After the two biggest foreign policy issues of the last 80 years, Brexit and the Covid-19 Pandemic, Britain is now at an interesting crossroads in deciding how its economy should develop.
There are two significant dependencies, locked in for decades, that are now in an unprecedented flux. China is the ‘’Worlds Factory’’, dominating the global manufacturing with a 28.7 % share. Gradually cheaper shipping cost as well as the push for global trade during the final decades of the last century, has resulted in the de-industrialisation of large sways of the West with dramatic changes to the global value of labour. The second dependency is an internal one for Britain. The financial sector ‘s boom in the late 80’s, alongside the harshness of Thatcherite wider economic policies, positioned London and other financial hubs in Britain as the principal areas of economic prosperity. This destroyed any level balance of opportunities between reinvigorated metropolitan centres and older industrialised areas.

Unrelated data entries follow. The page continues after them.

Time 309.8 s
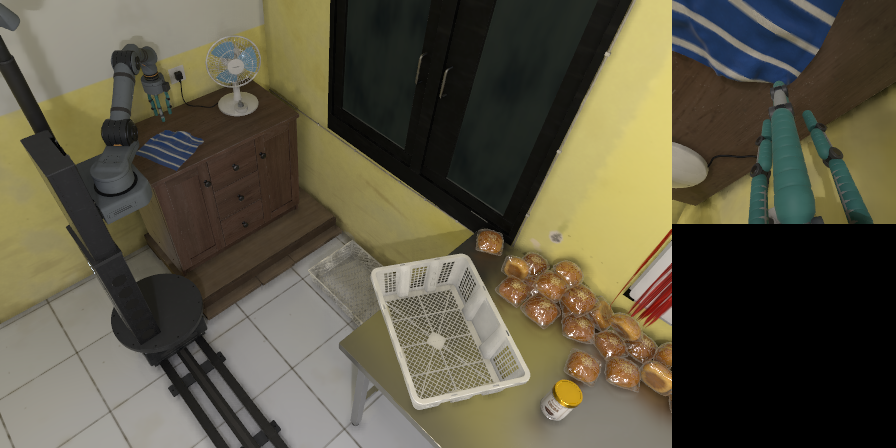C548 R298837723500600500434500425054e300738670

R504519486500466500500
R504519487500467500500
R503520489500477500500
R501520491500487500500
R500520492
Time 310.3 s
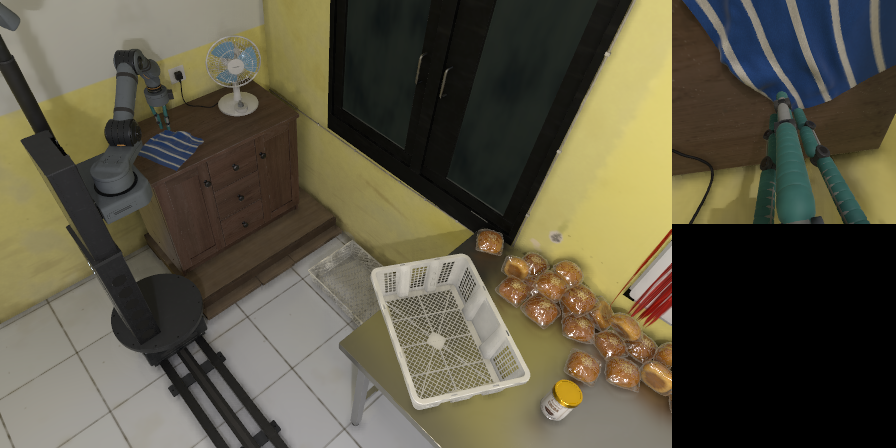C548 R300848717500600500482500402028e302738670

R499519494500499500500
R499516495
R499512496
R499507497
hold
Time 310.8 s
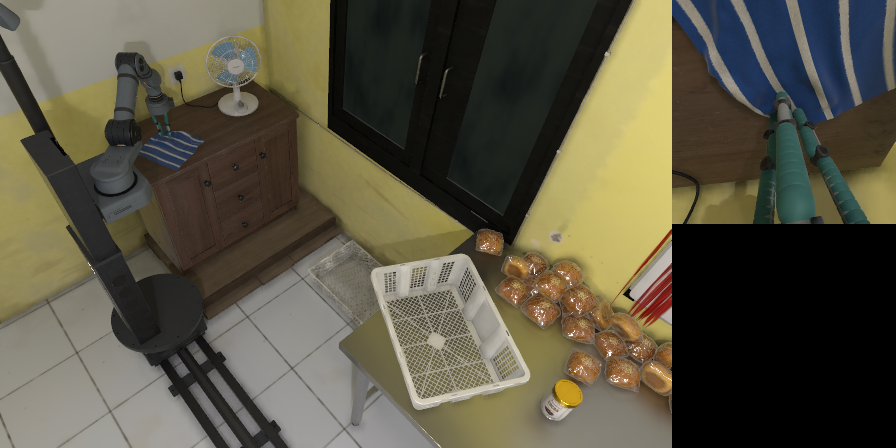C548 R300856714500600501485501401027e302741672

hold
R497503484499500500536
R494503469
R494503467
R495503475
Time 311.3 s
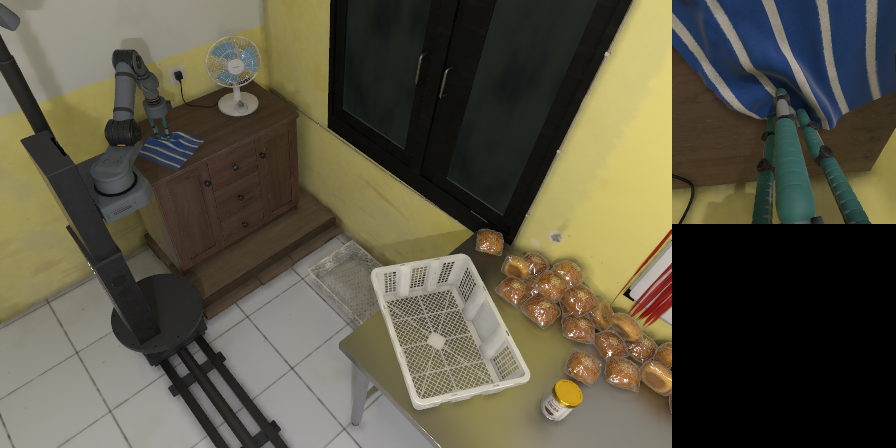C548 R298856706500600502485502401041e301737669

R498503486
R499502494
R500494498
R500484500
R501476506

These recent developments do not show a clear picture on what route Britain should take. There is however an almost fleeting window to radically change Britain’s role in global economics. China and the US’s recent trade war during Trump’s presidency succeeded only in lowering the dependency on China across the Globe not in bringing manufacturing back to the US. This started a trend which was significantly sped up by Covid, in which many countries had decided to slowly wain off from China. This ripping of the bandage was seemingly supposed to be done in an attentive manner. However, Covid has decisively ripped that bandage off much quicker than foreseen. Many countries are looking at onshoring their manufacturing. There is also an environmental case to bring manufacturing away from China and back to local territory as it reduces the harm done when building, fuelling and maintaining large freight ships to carry the goods across the seas.

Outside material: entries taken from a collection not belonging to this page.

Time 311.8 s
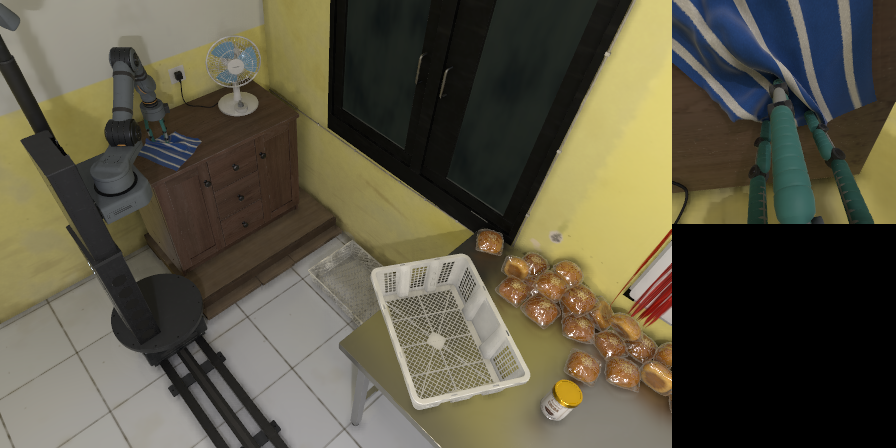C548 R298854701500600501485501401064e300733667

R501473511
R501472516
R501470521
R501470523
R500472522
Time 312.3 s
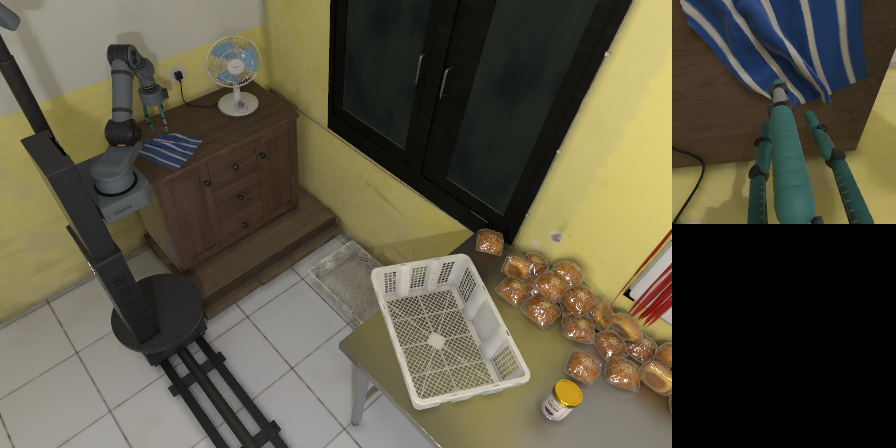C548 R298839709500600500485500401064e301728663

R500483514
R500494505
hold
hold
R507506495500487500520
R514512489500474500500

Brexit has been the more clear-cut radical change for Britain.
Clearly the Financial services have taken a hit from it, as business moved towards other hubs like Amsterdam, in order to keep within the EU, and outside of the EU to hubs like Singapore and Dubai. Many self-proclaimed radicals in Britain have declared this to be a negative of Brexit, at this time it certainly seems that way but a downturn within one sector of an economy can be harnessed to create a healthy flux, the key term being ‘can be’.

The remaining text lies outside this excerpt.